IBM InfoSphere Streams Version 4.1.1

Changing the cryptographic protocol for InfoSphere Streams services

Many domain and instance services support connections that use Transport Layer Security (TLS) cryptographic protocols. You can specify which cryptographic protocols the services use for secure communication by setting domain and instance properties. The default setting for InfoSphere® Streams is TLSv1, which indicates that TLS 1.0 or later protocols are used.

About this task

You can specify the cryptographic protocol for the following domain and instance services.

Notes:

The domain.sslOption domain property is used as the default value for the sslOption properties that are listed.
If you set the sws.sslProtocol property to TLSv1.2, you must also specify one of the following settings:
- Set the domain.sslOption property to TLSv1.2.
- Set both the aas.sslOption and jmx.sslOption properties to TLSv1.2.

Table 1. Domain services
Service name	Domain property name
authentication and authorization service	aas.sslOption
domain controller service	controller.sslOption
management API service	jmx.sslOption
web management service	sws.sslProtocol

Table 2. Instance services
Service name	Instance property name
application deployment service	app.sslOption
application manager service	sam.sslOption
application metrics service	srm.sslOption
view service	view.sslOption

The domain and instance properties can have the following values:

TLSv1: This value is the default value. It indicates that the service uses TLS 1.0 or later protocols.
TLSv1.1: This value indicates that the service uses TLS 1.1 or later protocols. If a TLS 1.1 connection cannot be established, it falls back to TLS 1.0.
TLSv1.2: This value indicates that the service uses only TLS 1.2 or later protocols. If a TLS 1.2 connection cannot be established, it does not fall back to lower versions of TLS support.
SSL_TLS: This value indicates that the service uses TLS 1.0.
SSL_TLSv2: This value indicates that the service uses TLS 1.0, TLS 1.1, or TLS 1.2.
none: This value indicates that the service does not use TLS or SSL. You cannot specify this value for the sws.sslProtocol domain property.

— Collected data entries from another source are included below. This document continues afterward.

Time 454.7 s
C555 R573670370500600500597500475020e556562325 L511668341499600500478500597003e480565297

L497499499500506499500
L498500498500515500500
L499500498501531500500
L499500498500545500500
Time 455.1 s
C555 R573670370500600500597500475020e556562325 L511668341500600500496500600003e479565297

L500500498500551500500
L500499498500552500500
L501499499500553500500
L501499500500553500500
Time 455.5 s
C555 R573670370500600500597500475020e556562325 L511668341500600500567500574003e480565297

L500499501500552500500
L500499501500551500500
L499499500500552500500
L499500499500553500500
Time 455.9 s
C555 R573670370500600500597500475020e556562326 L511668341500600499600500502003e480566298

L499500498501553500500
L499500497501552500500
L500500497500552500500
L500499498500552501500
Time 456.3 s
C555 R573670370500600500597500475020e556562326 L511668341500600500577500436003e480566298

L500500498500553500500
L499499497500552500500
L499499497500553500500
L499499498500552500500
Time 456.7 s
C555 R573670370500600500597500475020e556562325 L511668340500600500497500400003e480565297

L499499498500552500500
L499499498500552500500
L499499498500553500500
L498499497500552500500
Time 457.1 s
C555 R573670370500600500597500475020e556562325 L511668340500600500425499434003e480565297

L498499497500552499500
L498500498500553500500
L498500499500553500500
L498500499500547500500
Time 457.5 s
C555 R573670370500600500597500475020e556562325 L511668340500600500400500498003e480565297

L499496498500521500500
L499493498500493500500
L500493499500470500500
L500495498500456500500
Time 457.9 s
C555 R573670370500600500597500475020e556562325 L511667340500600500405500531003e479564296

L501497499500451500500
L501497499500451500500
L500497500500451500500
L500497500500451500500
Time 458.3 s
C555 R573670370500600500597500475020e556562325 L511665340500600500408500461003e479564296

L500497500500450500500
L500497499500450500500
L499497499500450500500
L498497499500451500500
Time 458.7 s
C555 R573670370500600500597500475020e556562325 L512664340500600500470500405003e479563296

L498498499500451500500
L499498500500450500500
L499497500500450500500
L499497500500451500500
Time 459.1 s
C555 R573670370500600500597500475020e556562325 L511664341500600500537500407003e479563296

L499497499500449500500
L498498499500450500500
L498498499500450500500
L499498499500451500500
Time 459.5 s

The sws.sslProtocol domain property has an extra value: useJavaSetting. This property indicates that the web management service supports the cryptographic protocols that are specified by the Java™ configuration of processes that connect to the service. This value is the default value.

For more information about these properties, run streamtool man domainproperties and streamtool man properties.

Tip: Before you change the cryptographic protocol, consider which InfoSphere Streams interfaces you use and how they are affected. For example, you must open the Streams Console in a web browser that supports the same cryptographic protocols that you specify for the web management service. Also, setting an sslOption property to something other than TLSv1 might prevent communication with InfoSphere Streams releases earlier than 4.1.

Procedure

You can specify the cryptographic protocol when you create or update a domain or instance. In Streams Studio, you can specify the cryptographic protocol when you add or edit a domain connection.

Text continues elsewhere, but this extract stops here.